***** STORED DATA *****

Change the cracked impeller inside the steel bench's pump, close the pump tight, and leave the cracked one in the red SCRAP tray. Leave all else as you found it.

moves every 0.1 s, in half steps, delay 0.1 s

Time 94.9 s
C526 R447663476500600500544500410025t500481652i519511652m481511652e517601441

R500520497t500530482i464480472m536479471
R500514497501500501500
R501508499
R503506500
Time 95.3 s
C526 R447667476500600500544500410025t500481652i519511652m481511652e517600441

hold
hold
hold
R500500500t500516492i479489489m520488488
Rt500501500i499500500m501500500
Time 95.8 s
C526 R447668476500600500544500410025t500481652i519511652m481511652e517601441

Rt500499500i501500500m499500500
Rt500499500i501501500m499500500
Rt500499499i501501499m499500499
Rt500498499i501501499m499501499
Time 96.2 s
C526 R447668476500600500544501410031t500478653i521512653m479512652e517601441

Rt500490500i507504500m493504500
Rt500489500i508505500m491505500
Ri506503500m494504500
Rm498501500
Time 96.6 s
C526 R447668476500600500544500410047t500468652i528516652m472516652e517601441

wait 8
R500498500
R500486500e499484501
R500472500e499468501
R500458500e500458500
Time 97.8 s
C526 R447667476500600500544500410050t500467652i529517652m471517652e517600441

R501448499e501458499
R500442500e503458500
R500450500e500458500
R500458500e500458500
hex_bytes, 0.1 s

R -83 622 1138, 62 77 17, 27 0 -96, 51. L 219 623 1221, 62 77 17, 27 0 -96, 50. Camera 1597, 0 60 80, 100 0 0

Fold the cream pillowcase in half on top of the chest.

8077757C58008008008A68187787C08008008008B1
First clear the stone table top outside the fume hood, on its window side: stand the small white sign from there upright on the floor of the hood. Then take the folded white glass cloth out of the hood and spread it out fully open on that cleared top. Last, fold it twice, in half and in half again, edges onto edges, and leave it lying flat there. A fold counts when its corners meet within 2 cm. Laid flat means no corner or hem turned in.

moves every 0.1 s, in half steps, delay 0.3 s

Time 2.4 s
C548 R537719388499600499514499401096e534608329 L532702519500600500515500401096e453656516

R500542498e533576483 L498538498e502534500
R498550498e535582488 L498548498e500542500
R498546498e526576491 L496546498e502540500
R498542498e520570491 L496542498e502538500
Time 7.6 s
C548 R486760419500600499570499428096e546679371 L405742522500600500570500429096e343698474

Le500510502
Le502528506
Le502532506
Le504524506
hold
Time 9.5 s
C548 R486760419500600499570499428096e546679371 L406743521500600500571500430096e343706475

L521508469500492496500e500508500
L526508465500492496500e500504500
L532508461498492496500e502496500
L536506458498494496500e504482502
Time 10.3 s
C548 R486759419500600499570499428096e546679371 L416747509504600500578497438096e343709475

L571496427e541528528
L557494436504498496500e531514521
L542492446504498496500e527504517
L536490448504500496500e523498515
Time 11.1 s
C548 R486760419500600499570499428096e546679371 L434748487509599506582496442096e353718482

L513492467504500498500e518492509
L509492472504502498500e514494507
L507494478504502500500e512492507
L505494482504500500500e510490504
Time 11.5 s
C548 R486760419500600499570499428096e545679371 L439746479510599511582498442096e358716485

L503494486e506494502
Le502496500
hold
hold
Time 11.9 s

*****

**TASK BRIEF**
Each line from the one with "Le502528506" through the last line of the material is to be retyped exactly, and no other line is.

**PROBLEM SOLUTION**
Le502528506
Le502532506
Le504524506
hold
Time 9.5 s
C548 R486760419500600499570499428096e546679371 L406743521500600500571500430096e343706475

L521508469500492496500e500508500
L526508465500492496500e500504500
L532508461498492496500e502496500
L536506458498494496500e504482502
Time 10.3 s
C548 R486759419500600499570499428096e546679371 L416747509504600500578497438096e343709475

L571496427e541528528
L557494436504498496500e531514521
L542492446504498496500e527504517
L536490448504500496500e523498515
Time 11.1 s
C548 R486760419500600499570499428096e546679371 L434748487509599506582496442096e353718482

L513492467504500498500e518492509
L509492472504502498500e514494507
L507494478504502500500e512492507
L505494482504500500500e510490504
Time 11.5 s
C548 R486760419500600499570499428096e545679371 L439746479510599511582498442096e358716485

L503494486e506494502
Le502496500
hold
hold
Time 11.9 s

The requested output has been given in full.